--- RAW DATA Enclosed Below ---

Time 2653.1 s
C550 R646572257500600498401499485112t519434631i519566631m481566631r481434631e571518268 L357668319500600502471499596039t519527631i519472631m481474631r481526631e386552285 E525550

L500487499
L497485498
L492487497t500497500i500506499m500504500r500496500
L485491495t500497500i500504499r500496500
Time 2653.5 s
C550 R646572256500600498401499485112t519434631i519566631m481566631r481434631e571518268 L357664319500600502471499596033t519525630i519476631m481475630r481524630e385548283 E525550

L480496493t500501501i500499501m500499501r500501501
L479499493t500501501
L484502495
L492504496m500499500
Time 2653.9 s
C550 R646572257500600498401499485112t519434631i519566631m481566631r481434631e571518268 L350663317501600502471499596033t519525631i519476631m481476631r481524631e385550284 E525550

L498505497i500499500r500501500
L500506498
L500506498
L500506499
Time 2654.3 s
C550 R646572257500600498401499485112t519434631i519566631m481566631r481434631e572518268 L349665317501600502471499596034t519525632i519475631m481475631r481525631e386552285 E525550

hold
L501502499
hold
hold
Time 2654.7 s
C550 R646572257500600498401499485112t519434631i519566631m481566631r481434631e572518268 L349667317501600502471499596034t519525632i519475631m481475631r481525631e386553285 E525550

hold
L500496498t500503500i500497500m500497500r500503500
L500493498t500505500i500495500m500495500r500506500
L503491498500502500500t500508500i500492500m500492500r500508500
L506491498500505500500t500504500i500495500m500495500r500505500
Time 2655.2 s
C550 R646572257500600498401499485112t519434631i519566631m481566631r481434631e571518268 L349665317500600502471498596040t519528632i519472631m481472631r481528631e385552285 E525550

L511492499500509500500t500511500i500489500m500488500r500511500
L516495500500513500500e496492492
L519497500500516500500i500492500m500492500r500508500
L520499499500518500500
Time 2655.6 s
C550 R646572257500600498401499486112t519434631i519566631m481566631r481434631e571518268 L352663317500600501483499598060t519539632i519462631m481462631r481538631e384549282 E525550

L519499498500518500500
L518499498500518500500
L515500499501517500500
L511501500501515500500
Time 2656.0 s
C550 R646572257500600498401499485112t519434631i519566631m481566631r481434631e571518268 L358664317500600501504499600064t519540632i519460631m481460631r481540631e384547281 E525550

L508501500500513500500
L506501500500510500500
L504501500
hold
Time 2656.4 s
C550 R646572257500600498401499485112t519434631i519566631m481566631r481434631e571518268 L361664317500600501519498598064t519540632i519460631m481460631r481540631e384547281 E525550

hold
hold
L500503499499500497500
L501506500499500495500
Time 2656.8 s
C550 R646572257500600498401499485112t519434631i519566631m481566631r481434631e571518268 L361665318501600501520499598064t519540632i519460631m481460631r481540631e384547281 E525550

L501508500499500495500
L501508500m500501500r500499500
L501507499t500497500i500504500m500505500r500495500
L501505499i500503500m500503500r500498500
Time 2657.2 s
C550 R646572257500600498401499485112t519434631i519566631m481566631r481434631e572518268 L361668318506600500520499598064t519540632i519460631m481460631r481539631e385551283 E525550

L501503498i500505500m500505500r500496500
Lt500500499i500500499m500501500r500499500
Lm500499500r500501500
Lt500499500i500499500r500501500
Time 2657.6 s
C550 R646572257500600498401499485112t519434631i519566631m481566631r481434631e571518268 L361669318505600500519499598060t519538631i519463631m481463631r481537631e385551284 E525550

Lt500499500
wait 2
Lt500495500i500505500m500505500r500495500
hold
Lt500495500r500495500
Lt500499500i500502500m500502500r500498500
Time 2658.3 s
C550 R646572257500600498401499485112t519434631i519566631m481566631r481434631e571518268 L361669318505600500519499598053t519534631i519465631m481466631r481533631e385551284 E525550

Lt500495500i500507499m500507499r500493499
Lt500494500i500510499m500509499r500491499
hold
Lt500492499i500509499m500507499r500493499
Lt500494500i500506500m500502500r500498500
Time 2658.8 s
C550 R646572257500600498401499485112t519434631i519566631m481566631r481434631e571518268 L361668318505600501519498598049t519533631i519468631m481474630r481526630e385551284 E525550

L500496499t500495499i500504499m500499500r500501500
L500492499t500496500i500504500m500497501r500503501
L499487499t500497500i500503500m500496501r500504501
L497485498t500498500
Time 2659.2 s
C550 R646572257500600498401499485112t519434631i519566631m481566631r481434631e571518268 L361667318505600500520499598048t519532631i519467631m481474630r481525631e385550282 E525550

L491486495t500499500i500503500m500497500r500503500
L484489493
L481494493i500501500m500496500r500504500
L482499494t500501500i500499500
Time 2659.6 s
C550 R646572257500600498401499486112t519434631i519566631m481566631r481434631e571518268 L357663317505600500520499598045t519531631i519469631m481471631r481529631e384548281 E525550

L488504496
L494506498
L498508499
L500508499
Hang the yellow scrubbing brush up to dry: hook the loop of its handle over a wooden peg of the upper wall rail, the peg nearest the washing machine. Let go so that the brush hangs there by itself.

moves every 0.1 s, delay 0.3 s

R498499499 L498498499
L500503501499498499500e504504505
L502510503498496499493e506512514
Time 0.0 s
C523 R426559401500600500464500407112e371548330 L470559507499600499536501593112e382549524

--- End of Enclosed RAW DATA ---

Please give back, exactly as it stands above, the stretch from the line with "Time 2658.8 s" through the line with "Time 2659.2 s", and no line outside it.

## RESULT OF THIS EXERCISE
Time 2658.8 s
C550 R646572257500600498401499485112t519434631i519566631m481566631r481434631e571518268 L361668318505600501519498598049t519533631i519468631m481474630r481526630e385551284 E525550

L500496499t500495499i500504499m500499500r500501500
L500492499t500496500i500504500m500497501r500503501
L499487499t500497500i500503500m500496501r500504501
L497485498t500498500
Time 2659.2 s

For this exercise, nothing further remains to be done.